Le Comté d’Artois reconnaît les eaux bordant immédiatement son territoire comme territoriales et étendues, et affirme y exercer sa pleine et totale souveraineté. Le présent code fixe les modalités de navigation sur ces eaux.

1. Territorialité.

1.1 Eau territoriale

Les eaux de l’Océan se trouvant à une distance égale ou inférieure à une journée de navigation des terres d’Artois sont considérées comme appartenant au Comté d’Artois. Tout bateau peut y circuler pour du commerce, néanmoins la navigation et le séjour y sont réglementés par le cabotage en eau territoriale. Cette zone s’étend à l’Ouest jusqu’à la frontière avec la zone normande, et à l’Est avec la zone flamande.

1.1.1 Cabotage en eau territoriale

Tout bâtiment se trouvant en eau territoriale artésienne arbore le pavillon de sa terre d’origine ; il doit avoir reçu au préalable une autorisation écrite du Comté d’Artois s’il souhaite traverser ces eaux. Tout manquement à ces clauses entraînera l’arraisonnement dudit bâtiment et, le cas échéant, sa confiscation sans autre forme de procès. Si le bâtiment porte pavillon d’une terre réputée ennemie au Comté d’Artois, il sera coulé.

1.2 Eau territoriale étendue

Les eaux de l’Océan se trouvant au-delà d’une journée de navigation mais en-deçà de deux journées de navigation sont réputées être eaux territoriales étendues du Comté d’Artois. Tout bateau peut y circuler pour du commerce, néanmoins la navigation et le séjour y sont réglementés par le cabotage en eau territoriale étendue. Cette zone s’étend à l’Ouest jusqu’à la frontière avec la zone normande, et à l’Est avec la zone flamande.
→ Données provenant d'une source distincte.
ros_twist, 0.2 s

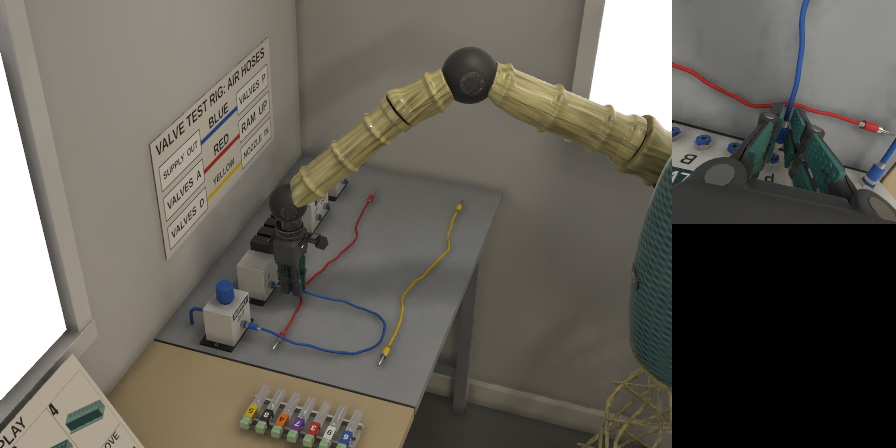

1.2.1 Cabotage en eau territoriale étendue

Tout bâtiment se trouvant en eau territoriale étendue arbore le pavillon de sa terre d’origine ; il doit avoir reçu au préalable une autorisation écrite du Comté d’Artois s’il souhaite traverser ces eaux. Tout manquement à ces clauses entraînera l’arraisonnement dudit bâtiment et, le cas échéant, sa fouille afin d’en déterminer ses intentions. Il devra alors présenter une lettre d’accréditation du Comté d’Artois ou d’une province alliée afin de pouvoir repartir librement. Si le bâtiment porte le pavillon d’une terre réputée ennemie au Comté d’Artois, il sera coulé.

1.3 Navigation hauturière

La navigation de tout bâtiment hors des zones territoriale artésienne ou de ses eaux territoriales étendues est libre.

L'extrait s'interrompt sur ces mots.